I howled and howled, and the daughter looked up, eyes wide, suddenly afraid. She seemed at last to sense the danger she was in, to understand that the thing she was growing beneath her skin might one day burst out of her so violently and bloodily that she or it or something might die.
The next day the family packed up and left, and I never got to find out what happened.
Over time, the Sacristan became less interested in sex and more interested in food. He moved an old lady called María Antonia into Cell Two. She paid no rent in return for cooking him meals. He told her not to give him bread, and I noticed that whenever he had any, he was overcome with pains and gas. I took to sneaking crumbs into his soup. The bucket the Spanish girl had used was still in Cell Three, and whenever I saw it I liked to imagine her and her baby, wherever they were, together and alive and unmolested.
Now, the newly arrived little girl skidded to the corner, sending up a plume of dust behind her, and peered inside the bucket as though looking for her fortune at the bottom.
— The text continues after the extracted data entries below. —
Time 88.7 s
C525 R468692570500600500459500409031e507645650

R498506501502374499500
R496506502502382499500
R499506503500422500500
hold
She tipped it upside down, dislodging a beetle.
“What took you all so long?” The lovers, drawn by the commotion, were standing at the window, the woman leaning into the room with her forearms draped on the sill. Her voice: clear, low.
There was a long silence and then the young man said, somewhat pointedly, “We were carrying things, Mama.”
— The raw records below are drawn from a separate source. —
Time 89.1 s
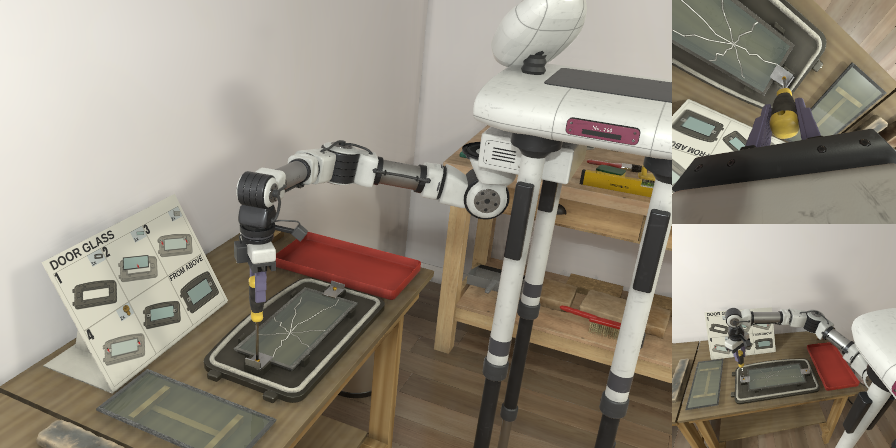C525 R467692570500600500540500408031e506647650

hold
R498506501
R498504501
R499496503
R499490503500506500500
“Amélie,” the woman said. “Go and make up Chopin’s bed at once. He is exhausted from the climb.” The older girl patted sweat from her face and stared blankly as though she were going to refuse. “Now,” said the woman, and Amélie hauled herself to her feet. I ordered the family in my mind: Mama, Chopin, son, daughter, and reluctant domestic, Amélie. The children and servant looked astonished to find themselves there—kept looking around at the walls and ceiling, at their feet on the floor—as though this was as unexpected by them as it was by me. The adults seemed oblivious. They wandered inside.
Mama crouched down beside a suitcase, unfastened and opened it. Inside was a rubble of oddities that smelled damp and foreign. As she removed a handkerchief, a single moth fluttered up from the case so it looked, for a second, as though the cloth itself was taking off. A magnifying glass, which she held to her face, turning a giant, augmented eye upon the room, owlish and black. When she blinked, her lashes brushed the lens. She placed the glass on the floor beside her left foot, as though that was where she intended to keep it, but as soon as she did so the little girl leapt forwards and carried it off to examine dust in a crevice by the window. Mama withdrew a pair of compasses, walking them idly along her forearm. The points dug into her skin, leaving white spots that shrank and turned pink.
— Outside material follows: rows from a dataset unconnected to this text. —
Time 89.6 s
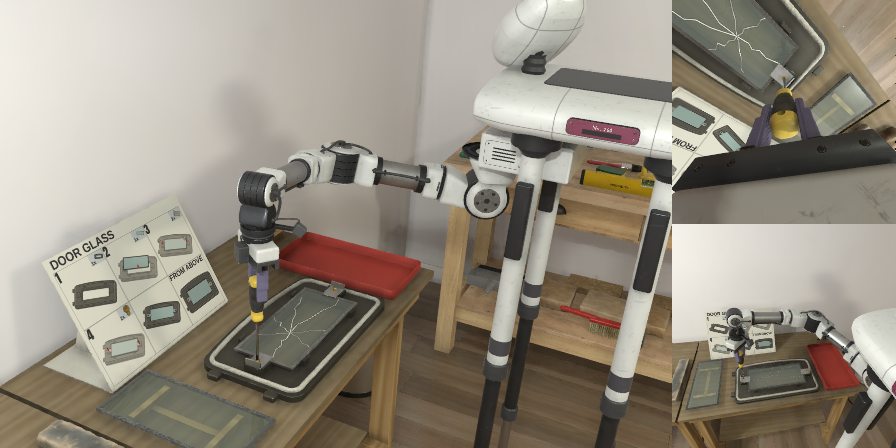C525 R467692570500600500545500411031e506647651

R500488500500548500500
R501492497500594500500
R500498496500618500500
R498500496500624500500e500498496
“What are you doing?” said the boy.
Mama dug the point of the compass under her thumbnail, scraping out a crescent of dirt. She looked up. “Unpacking, Maurice.”
And so the foreign family filled the familiar rooms with their unfamiliar things. Mama produced trinket after trinket, clue after clue, from her case, setting them beside her on the floor. Sheet music, scrawled hastily as though it were a lovers’ note. Tobacco. Neckties. A sheaf of papers clasped in a worn-out leather folder, embossed with faded letters that read: From the pen of George Sand.
“We’re really going to stay here?” Maurice, hovering in the doorway from the garden, looked uncertain.
She turned her attention back to her hands and said, wearily I thought, “We really are.”
My heart—the place where my heart had been when I was alive—soared.